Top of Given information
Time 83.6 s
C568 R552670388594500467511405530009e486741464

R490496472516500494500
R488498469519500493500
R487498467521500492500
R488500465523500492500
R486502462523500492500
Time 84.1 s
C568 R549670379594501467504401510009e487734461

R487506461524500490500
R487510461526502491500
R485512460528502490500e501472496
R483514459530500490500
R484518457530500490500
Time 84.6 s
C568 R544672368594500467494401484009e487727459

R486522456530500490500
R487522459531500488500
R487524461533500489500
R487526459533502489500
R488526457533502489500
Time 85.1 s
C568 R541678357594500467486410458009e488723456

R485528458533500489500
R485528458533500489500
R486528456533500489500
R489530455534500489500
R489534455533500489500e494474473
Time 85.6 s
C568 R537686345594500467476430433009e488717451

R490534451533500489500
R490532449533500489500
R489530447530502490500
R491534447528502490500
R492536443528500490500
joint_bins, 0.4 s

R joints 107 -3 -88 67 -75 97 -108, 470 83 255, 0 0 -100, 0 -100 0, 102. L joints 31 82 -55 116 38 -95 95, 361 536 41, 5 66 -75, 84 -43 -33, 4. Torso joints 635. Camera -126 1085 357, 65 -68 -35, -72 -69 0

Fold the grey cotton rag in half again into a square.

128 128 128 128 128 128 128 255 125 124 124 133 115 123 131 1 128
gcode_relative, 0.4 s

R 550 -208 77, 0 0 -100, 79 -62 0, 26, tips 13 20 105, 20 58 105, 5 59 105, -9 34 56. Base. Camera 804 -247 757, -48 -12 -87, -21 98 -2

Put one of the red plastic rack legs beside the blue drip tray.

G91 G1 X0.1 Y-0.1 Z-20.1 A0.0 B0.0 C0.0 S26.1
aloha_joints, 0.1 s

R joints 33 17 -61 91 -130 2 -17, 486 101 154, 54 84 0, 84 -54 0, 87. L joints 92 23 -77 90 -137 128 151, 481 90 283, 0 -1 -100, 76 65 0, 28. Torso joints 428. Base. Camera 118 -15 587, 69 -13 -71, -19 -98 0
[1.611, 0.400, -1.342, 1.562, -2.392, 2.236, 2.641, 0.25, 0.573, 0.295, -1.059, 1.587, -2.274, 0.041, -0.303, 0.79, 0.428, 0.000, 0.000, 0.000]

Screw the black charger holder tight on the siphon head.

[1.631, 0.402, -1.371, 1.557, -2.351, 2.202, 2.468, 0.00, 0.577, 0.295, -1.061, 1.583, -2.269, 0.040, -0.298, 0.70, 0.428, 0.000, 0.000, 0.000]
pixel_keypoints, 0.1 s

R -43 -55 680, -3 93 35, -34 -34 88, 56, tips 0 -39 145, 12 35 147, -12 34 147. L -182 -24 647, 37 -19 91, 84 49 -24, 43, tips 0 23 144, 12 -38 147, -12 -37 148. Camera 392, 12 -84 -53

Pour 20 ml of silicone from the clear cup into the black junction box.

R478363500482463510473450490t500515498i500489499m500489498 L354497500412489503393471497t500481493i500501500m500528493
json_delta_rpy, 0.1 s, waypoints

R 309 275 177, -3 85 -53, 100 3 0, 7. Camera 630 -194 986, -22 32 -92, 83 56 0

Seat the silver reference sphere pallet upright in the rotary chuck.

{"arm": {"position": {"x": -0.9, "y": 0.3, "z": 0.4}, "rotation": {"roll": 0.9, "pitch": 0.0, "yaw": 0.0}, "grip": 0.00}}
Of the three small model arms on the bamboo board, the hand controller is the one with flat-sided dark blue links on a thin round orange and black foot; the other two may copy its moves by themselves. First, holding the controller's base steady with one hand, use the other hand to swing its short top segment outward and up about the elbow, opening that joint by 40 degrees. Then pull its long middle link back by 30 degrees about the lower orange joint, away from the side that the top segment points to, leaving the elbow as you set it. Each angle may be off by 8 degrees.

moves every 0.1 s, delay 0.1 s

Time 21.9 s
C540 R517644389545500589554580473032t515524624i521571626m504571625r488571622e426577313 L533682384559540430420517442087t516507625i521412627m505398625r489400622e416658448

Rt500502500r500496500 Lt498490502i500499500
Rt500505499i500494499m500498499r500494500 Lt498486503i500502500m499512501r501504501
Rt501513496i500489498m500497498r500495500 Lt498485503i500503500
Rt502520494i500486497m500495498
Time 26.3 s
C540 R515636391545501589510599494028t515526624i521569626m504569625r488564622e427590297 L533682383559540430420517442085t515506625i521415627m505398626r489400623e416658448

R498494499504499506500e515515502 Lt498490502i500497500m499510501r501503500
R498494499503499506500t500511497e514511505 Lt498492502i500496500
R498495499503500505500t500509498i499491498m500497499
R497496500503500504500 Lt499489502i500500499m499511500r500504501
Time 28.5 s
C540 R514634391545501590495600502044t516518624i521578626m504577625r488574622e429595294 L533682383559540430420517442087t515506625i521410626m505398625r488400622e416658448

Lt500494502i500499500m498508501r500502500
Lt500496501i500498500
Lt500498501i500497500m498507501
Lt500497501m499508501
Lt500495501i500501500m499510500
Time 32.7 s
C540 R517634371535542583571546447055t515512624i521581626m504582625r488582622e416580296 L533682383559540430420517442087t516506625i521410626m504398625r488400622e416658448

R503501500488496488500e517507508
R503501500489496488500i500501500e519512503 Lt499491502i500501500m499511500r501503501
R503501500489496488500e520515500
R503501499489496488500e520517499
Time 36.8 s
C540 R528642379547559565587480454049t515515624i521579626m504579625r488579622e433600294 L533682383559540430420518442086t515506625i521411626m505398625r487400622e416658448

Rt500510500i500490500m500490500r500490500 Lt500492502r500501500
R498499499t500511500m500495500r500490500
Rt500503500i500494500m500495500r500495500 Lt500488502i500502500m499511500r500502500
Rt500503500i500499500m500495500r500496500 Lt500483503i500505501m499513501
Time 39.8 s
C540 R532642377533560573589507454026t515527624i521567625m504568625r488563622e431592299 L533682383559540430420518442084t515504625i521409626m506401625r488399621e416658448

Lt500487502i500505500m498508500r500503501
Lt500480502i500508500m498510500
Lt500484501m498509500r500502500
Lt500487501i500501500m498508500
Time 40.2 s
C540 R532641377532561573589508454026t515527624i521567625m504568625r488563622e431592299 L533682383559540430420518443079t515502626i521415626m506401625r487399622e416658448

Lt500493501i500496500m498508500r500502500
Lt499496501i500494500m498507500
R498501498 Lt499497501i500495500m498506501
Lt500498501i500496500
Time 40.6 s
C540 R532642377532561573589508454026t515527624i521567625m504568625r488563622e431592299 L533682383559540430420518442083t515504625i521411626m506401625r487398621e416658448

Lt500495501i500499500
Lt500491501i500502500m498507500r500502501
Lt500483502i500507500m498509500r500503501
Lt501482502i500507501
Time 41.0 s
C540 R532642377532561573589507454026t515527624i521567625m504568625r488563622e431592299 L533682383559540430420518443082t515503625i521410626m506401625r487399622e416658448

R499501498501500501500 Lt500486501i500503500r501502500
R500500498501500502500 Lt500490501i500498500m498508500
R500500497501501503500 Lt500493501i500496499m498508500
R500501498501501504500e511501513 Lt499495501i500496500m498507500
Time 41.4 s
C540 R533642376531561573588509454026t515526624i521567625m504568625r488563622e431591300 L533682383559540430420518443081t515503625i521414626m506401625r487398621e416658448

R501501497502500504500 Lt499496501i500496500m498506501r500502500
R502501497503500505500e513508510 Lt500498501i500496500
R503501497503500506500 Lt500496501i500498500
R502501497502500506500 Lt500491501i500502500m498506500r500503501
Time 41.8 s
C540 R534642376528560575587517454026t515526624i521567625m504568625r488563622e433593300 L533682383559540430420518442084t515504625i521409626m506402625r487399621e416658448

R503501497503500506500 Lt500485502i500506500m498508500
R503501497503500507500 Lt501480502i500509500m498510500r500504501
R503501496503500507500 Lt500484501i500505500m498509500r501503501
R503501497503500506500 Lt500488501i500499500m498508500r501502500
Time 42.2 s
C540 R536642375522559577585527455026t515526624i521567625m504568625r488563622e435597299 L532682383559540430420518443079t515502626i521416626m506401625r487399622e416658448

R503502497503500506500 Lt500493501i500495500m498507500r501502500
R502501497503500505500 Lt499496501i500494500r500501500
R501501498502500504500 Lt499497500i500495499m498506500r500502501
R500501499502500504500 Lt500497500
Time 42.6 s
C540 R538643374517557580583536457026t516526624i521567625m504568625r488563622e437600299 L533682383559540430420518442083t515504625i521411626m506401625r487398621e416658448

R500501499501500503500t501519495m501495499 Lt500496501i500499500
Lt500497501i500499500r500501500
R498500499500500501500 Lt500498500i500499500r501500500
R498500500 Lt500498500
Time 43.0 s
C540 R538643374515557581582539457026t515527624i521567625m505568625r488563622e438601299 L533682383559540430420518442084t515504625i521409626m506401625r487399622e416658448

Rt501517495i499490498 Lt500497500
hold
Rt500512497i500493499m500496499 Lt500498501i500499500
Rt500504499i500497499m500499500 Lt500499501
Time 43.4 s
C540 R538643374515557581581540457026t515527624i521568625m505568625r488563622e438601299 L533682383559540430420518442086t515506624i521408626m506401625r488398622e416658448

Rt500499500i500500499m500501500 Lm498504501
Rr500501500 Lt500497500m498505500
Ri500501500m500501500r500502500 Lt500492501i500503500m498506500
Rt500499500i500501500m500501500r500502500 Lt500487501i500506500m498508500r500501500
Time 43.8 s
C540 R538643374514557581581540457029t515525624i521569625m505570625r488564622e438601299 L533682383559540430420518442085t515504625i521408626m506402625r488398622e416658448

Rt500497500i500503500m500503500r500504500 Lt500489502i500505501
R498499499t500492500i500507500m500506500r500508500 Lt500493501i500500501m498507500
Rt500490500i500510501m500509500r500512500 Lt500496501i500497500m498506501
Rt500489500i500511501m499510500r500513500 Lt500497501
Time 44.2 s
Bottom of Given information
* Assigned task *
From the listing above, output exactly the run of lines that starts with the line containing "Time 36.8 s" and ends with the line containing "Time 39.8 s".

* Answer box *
Time 36.8 s
C540 R528642379547559565587480454049t515515624i521579626m504579625r488579622e433600294 L533682383559540430420518442086t515506625i521411626m505398625r487400622e416658448

Rt500510500i500490500m500490500r500490500 Lt500492502r500501500
R498499499t500511500m500495500r500490500
Rt500503500i500494500m500495500r500495500 Lt500488502i500502500m499511500r500502500
Rt500503500i500499500m500495500r500496500 Lt500483503i500505501m499513501
Time 39.8 s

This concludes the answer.